Pequenas histórias 003
Tinha esquecido as palavras em cima dos nervos da dúvida quando, apaziguando a raiva numa calma de sossego, girou a atenção para outro ponto. Não foi preciso mudar de posição o corpo, apenas uma leve torção do pescoço para ver o que lhe interessava. E o que o viu não o surpreendeu, apenas veio confirmar o que há tempos suspeitava. Não se abalou. Voltou para a posição normal, pediu mais uma cerveja, e calmamente tomou como se fosse veneno.
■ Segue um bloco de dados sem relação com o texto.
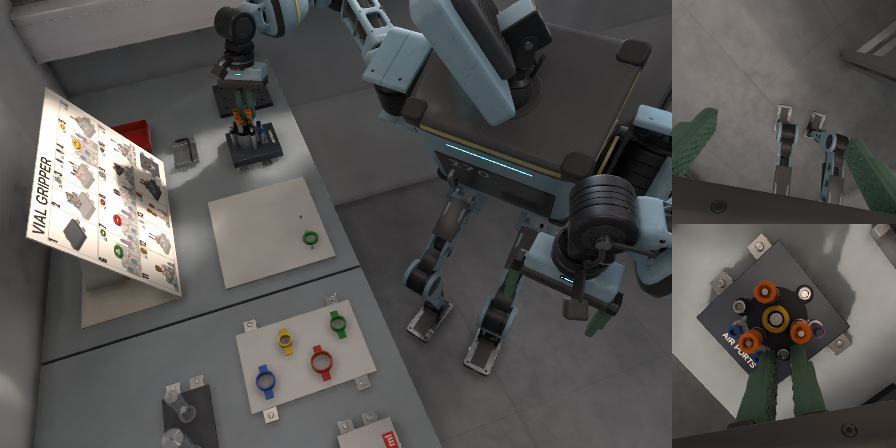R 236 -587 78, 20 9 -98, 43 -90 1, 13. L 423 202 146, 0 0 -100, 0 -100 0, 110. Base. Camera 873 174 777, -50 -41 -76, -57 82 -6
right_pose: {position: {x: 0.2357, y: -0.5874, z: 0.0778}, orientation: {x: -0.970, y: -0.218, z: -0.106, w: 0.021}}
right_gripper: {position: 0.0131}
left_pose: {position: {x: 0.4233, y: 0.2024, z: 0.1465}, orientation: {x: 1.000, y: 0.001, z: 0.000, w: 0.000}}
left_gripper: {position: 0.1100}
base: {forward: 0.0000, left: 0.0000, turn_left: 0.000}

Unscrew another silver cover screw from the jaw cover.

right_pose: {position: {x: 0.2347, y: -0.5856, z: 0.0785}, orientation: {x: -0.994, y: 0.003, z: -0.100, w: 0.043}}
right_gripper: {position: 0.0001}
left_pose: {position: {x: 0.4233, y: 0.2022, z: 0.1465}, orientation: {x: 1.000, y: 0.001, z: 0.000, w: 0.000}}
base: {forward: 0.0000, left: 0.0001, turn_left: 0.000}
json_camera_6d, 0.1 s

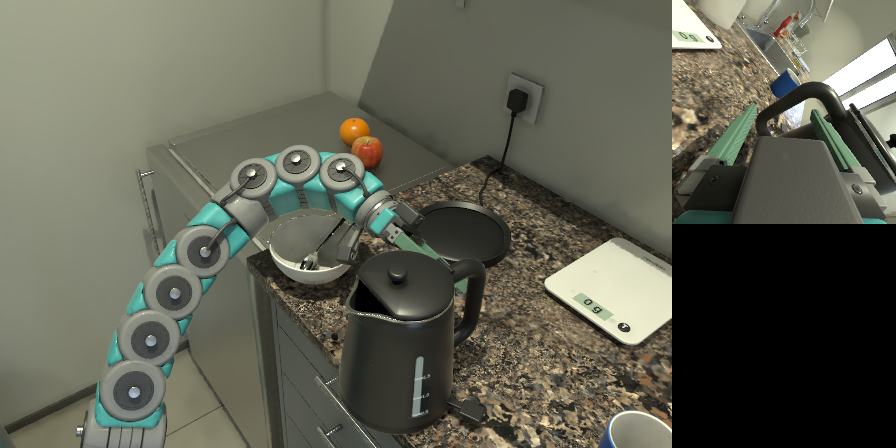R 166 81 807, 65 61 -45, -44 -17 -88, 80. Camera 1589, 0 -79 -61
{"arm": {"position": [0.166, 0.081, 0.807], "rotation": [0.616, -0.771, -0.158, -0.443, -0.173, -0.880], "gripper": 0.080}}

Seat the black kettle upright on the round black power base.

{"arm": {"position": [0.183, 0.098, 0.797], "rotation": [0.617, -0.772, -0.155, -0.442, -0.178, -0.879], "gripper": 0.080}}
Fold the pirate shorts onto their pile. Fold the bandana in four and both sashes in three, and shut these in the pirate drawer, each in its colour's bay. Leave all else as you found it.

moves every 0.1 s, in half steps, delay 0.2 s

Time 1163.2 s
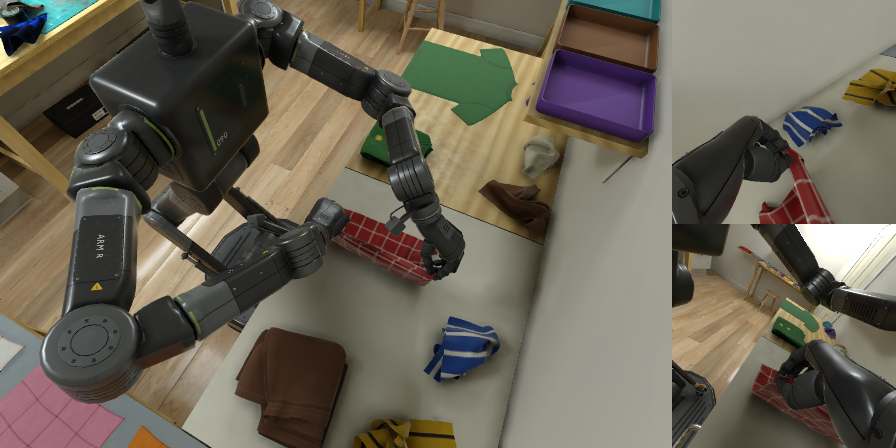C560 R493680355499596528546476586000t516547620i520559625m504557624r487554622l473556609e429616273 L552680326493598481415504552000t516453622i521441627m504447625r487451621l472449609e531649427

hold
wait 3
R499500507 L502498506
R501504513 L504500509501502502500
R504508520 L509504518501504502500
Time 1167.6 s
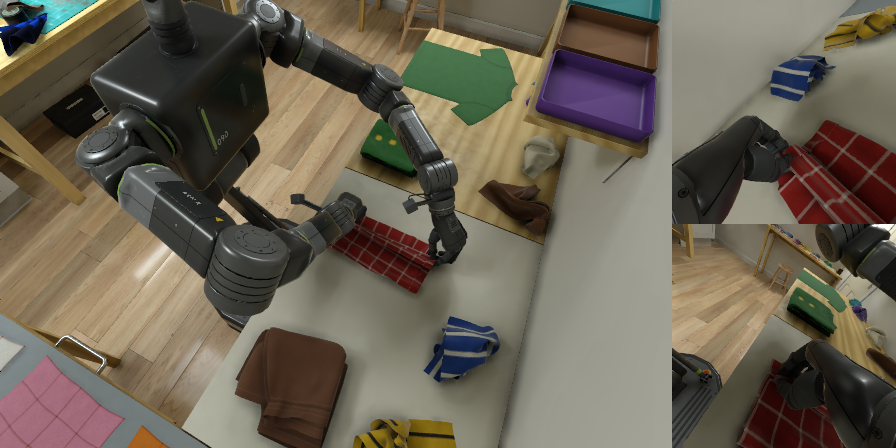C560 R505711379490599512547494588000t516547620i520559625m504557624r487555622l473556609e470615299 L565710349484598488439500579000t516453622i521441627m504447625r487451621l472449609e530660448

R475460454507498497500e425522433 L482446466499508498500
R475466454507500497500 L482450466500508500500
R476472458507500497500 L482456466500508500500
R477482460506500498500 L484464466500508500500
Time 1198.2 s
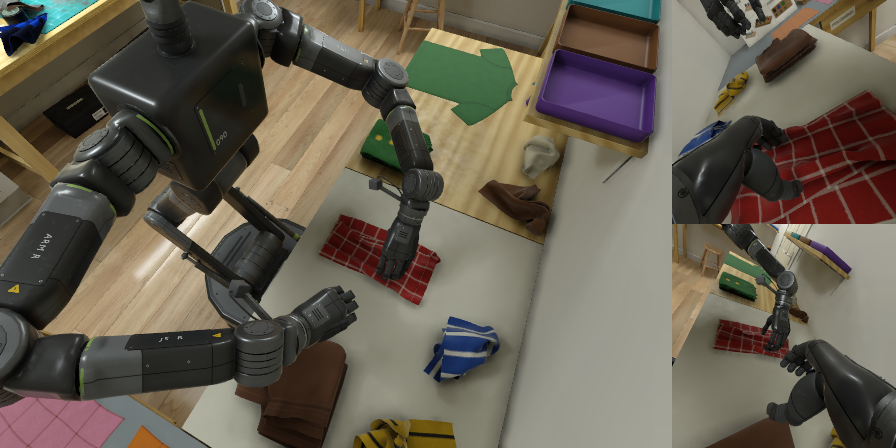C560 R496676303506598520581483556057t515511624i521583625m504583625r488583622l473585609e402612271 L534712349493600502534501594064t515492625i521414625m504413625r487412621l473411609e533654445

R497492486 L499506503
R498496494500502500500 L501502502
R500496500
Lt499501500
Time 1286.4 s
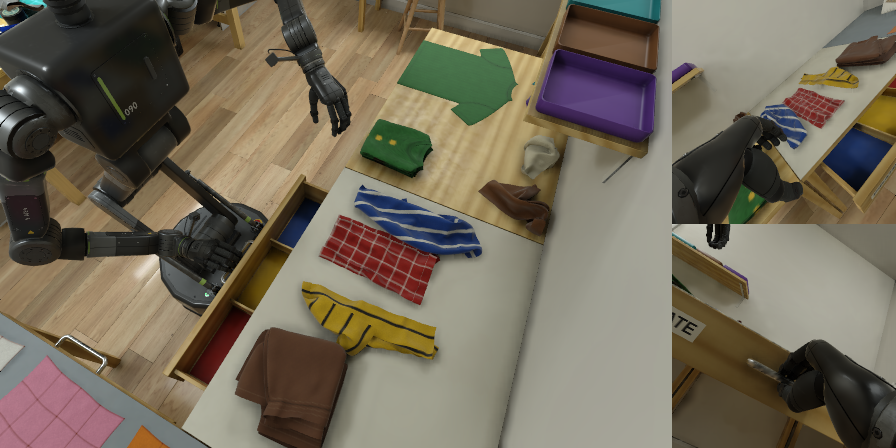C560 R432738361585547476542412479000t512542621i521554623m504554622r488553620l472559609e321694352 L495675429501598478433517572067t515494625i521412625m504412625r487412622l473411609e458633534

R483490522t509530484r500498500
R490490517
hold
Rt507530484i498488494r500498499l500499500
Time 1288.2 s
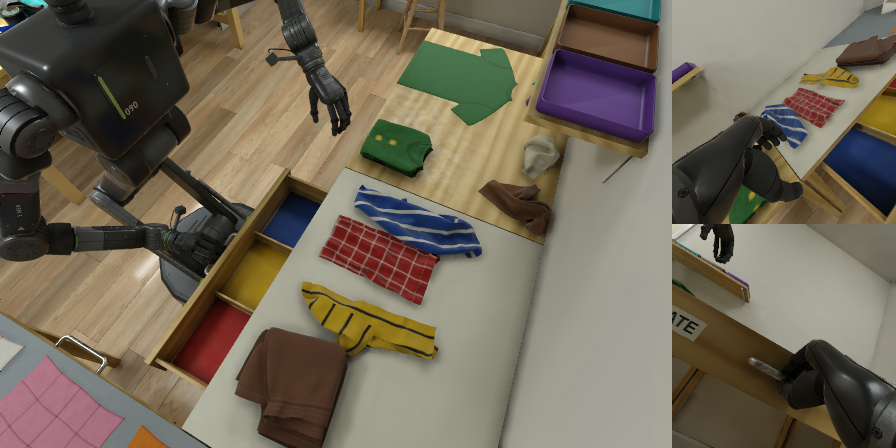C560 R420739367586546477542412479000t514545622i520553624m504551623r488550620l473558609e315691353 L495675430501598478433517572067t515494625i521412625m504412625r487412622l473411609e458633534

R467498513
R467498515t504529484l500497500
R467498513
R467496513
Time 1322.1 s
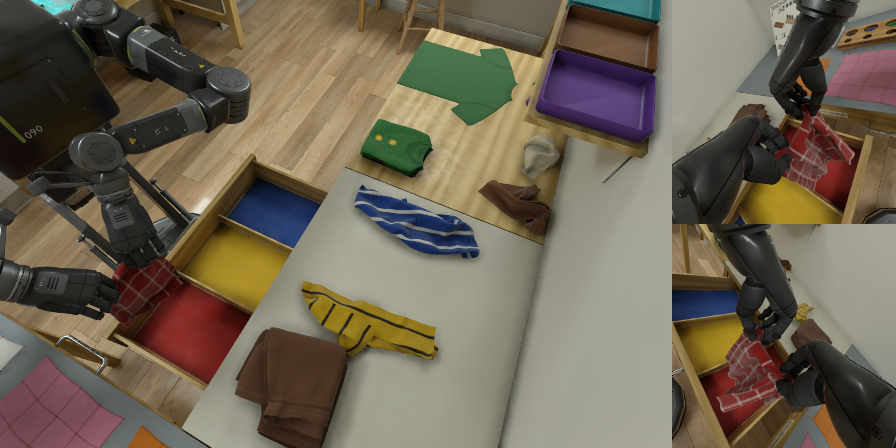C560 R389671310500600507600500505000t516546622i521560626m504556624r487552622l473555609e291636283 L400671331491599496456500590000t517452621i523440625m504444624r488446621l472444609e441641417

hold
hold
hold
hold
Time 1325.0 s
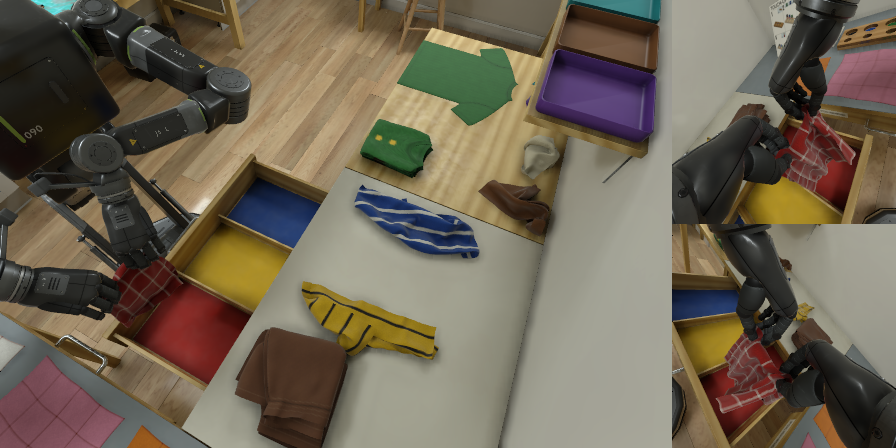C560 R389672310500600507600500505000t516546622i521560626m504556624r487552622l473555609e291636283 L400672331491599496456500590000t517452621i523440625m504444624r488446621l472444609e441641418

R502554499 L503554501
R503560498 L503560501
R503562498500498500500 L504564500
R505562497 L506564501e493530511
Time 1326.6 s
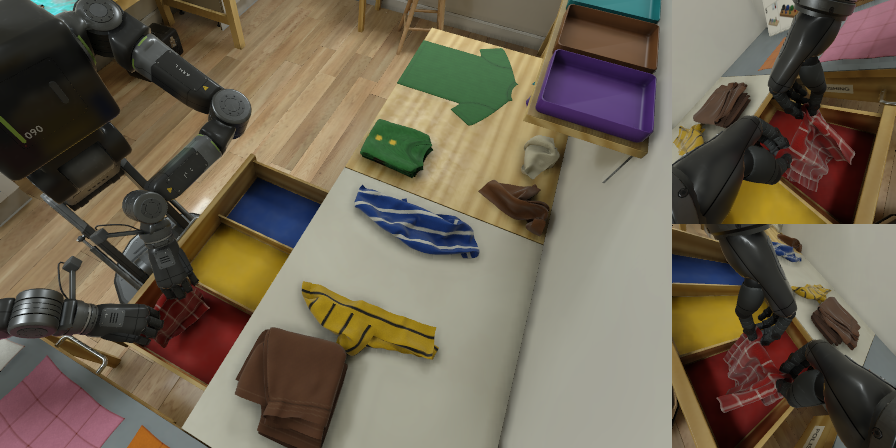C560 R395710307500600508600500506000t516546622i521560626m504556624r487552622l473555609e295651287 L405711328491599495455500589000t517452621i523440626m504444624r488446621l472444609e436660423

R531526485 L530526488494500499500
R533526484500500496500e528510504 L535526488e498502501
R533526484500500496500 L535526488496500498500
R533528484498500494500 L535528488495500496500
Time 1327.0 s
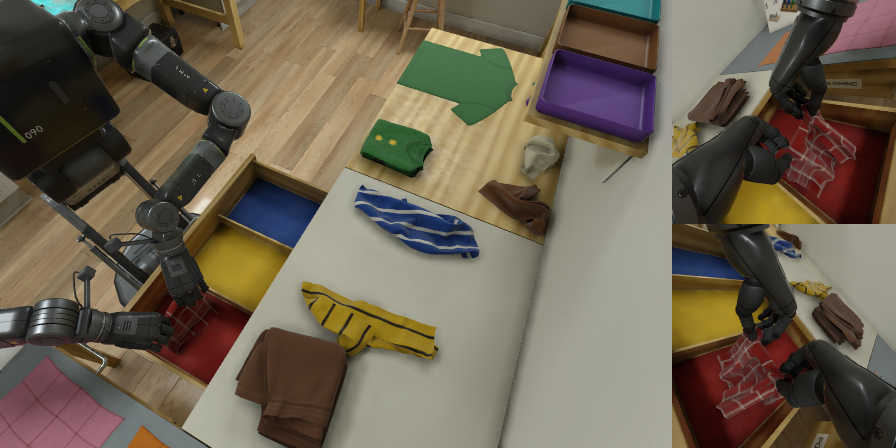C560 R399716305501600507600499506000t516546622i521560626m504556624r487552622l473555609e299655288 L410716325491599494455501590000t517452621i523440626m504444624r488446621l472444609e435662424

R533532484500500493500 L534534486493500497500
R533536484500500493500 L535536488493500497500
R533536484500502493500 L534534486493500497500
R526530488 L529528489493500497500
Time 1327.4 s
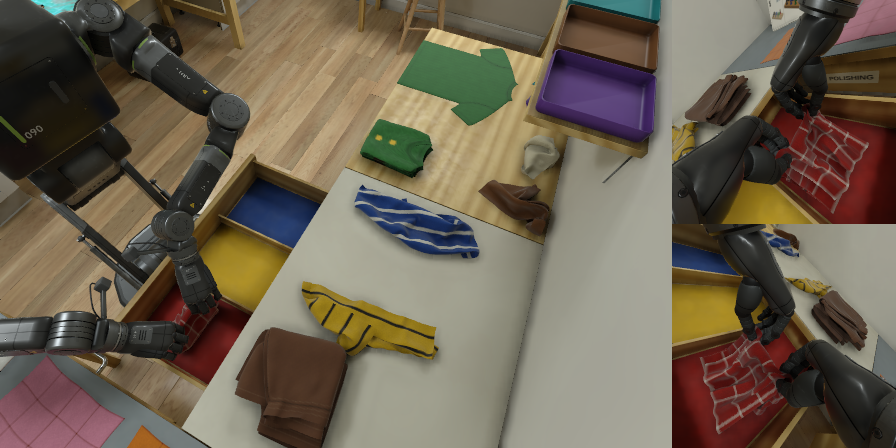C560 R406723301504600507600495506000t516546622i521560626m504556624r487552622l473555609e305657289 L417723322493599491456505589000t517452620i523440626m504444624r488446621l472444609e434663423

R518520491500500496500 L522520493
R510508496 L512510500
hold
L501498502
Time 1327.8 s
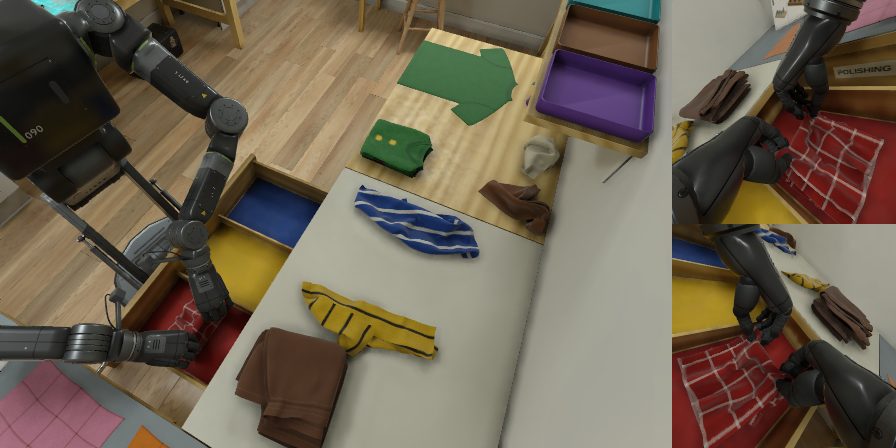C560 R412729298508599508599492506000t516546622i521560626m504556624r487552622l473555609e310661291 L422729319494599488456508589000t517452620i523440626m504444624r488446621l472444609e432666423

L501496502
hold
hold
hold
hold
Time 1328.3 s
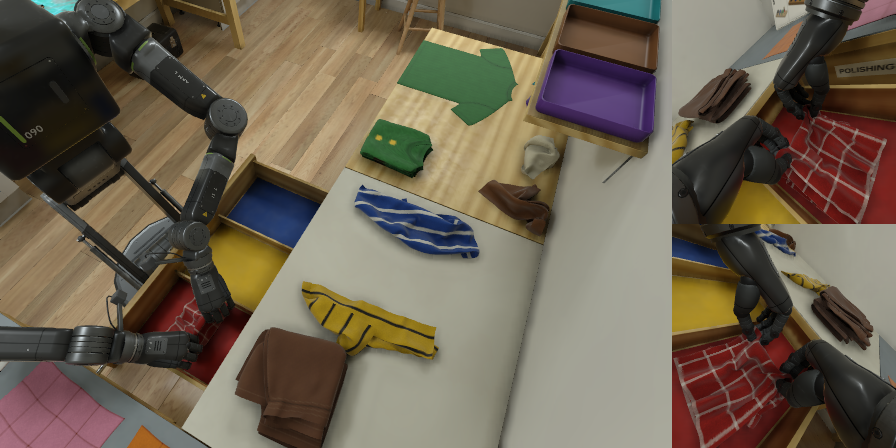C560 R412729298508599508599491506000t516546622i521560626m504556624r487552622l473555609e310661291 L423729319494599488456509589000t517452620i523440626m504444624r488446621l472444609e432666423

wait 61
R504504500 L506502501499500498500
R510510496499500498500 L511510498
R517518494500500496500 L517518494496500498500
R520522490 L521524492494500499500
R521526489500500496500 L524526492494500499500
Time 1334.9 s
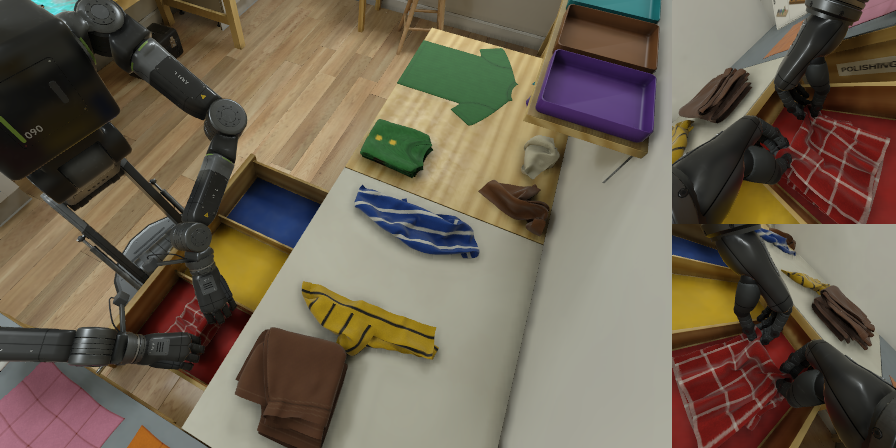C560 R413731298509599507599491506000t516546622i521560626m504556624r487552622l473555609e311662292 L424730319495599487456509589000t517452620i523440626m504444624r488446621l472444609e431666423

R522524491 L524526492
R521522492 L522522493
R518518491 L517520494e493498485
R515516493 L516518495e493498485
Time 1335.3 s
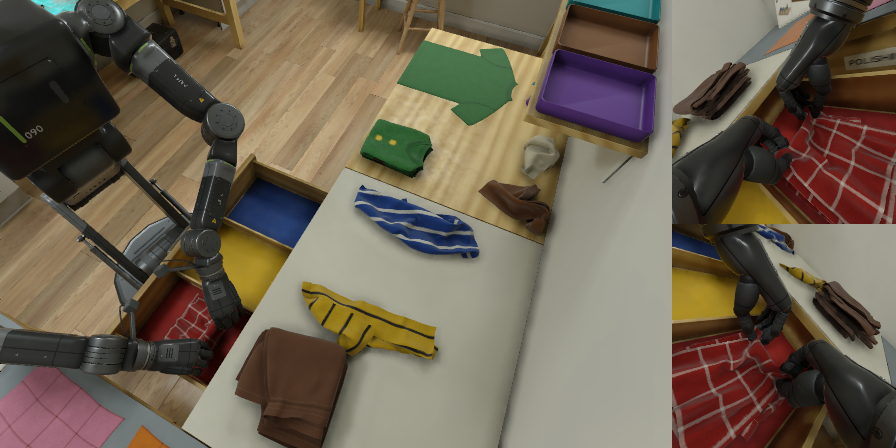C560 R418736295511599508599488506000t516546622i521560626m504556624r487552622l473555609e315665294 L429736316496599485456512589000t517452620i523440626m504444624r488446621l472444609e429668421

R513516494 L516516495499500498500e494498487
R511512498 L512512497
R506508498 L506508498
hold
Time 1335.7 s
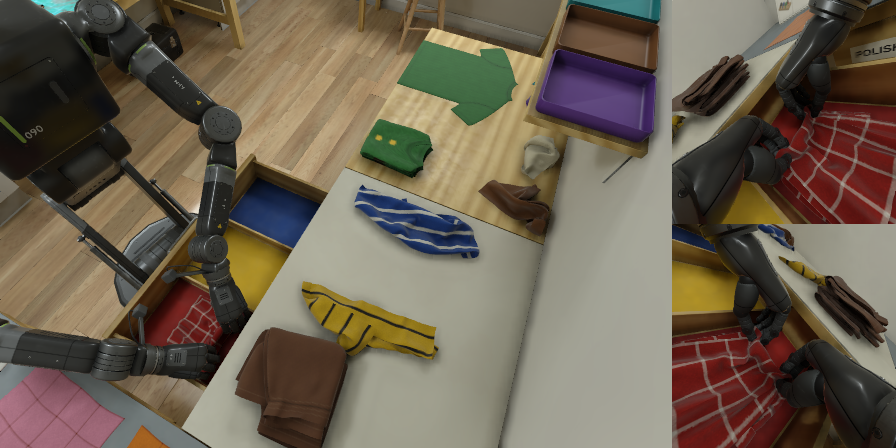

E lentamente, bem lentamente desviou a atenção, desceu até o limite do sentimento, e, se postou dentro do ciúme corrosivo queimando-se pela chama da traição. Quietou-se no silencio que, apesar do alvoroço do palco com a banda tocando alto, das pessoas dançando freneticamente na pista, sentiu o silencio envolvendo-o. De onde estava, sem se virar, via os gracejos, os beijos, as caricias, as risadas, como se tivessem fazendo piada sobre ele.
Sem se precipitar, aproximou-se da mesa onde eles estavam. Assustados não tiveram tempo de reagir. Cada um recebeu um tiro a queima roupa bem no peito, fulminando-os instantaneamente. E antes que pudessem entender o que estava acontecendo, virou a arma para a cabeça e disparou.
- Você tem sorte de estar vivo. Não sei como e nem porque a bala foi desviada, atingiu somente a região do olho causando cegueira. – dissera o médico, assim que acordou após ser operado.
Tem razão, tive sorte, estou vivo, vivo preso na escuridão do meu ciúme ignorante.